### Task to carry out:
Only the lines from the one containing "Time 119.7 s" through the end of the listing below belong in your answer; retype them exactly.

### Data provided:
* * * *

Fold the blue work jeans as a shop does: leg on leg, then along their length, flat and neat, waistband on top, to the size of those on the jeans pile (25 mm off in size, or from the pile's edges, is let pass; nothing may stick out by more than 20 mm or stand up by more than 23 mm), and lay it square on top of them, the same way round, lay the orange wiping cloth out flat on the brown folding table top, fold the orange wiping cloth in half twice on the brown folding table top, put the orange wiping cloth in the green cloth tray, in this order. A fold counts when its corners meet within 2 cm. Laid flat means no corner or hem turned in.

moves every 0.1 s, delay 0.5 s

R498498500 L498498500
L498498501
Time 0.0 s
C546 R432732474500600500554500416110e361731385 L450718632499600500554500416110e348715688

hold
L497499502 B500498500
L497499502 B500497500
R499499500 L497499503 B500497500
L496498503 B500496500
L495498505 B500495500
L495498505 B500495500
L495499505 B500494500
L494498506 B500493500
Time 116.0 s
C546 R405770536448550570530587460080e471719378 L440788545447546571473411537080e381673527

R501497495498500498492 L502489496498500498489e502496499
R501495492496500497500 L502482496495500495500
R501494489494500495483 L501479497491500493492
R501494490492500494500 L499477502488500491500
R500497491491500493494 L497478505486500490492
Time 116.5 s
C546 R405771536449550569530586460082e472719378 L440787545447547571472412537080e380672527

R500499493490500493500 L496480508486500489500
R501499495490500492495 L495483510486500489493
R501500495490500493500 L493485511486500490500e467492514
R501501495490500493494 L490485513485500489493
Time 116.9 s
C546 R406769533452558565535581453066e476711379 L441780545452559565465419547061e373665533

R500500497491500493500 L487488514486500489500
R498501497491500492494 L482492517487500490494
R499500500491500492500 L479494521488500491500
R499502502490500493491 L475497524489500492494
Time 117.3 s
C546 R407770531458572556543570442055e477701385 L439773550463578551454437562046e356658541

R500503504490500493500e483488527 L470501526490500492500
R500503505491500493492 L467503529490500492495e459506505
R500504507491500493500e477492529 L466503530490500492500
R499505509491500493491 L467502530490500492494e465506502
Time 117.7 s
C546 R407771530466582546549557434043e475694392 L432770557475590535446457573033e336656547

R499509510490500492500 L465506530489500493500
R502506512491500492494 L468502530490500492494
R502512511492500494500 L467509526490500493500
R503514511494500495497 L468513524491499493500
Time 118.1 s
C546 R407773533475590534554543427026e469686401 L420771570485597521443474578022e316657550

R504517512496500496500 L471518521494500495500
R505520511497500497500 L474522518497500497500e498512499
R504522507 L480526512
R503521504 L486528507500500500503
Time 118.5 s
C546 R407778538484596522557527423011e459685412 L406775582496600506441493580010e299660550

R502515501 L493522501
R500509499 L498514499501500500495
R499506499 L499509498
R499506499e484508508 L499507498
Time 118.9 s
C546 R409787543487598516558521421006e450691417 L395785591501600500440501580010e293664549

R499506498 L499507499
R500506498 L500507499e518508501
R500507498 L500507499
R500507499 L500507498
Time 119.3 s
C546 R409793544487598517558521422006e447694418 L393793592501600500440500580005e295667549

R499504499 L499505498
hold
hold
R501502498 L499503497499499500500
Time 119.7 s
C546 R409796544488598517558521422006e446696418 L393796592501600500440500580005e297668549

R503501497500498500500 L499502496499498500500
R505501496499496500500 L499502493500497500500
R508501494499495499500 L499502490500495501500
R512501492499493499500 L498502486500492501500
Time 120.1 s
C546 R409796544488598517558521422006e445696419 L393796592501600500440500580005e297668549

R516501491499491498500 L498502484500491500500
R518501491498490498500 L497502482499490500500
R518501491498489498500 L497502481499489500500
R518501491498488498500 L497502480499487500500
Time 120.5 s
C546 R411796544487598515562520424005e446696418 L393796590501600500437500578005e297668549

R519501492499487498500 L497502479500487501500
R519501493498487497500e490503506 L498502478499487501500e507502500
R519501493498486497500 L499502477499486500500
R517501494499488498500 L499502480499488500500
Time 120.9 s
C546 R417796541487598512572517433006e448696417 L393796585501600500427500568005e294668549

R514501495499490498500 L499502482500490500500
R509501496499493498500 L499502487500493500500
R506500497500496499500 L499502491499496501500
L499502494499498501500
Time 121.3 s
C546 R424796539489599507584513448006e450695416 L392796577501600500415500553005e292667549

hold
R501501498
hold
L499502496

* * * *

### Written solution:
Time 119.7 s
C546 R409796544488598517558521422006e446696418 L393796592501600500440500580005e297668549

R503501497500498500500 L499502496499498500500
R505501496499496500500 L499502493500497500500
R508501494499495499500 L499502490500495501500
R512501492499493499500 L498502486500492501500
Time 120.1 s
C546 R409796544488598517558521422006e445696419 L393796592501600500440500580005e297668549

R516501491499491498500 L498502484500491500500
R518501491498490498500 L497502482499490500500
R518501491498489498500 L497502481499489500500
R518501491498488498500 L497502480499487500500
Time 120.5 s
C546 R411796544487598515562520424005e446696418 L393796590501600500437500578005e297668549

R519501492499487498500 L497502479500487501500
R519501493498487497500e490503506 L498502478499487501500e507502500
R519501493498486497500 L499502477499486500500
R517501494499488498500 L499502480499488500500
Time 120.9 s
C546 R417796541487598512572517433006e448696417 L393796585501600500427500568005e294668549

R514501495499490498500 L499502482500490500500
R509501496499493498500 L499502487500493500500
R506500497500496499500 L499502491499496501500
L499502494499498501500
Time 121.3 s
C546 R424796539489599507584513448006e450695416 L392796577501600500415500553005e292667549

hold
R501501498
hold
L499502496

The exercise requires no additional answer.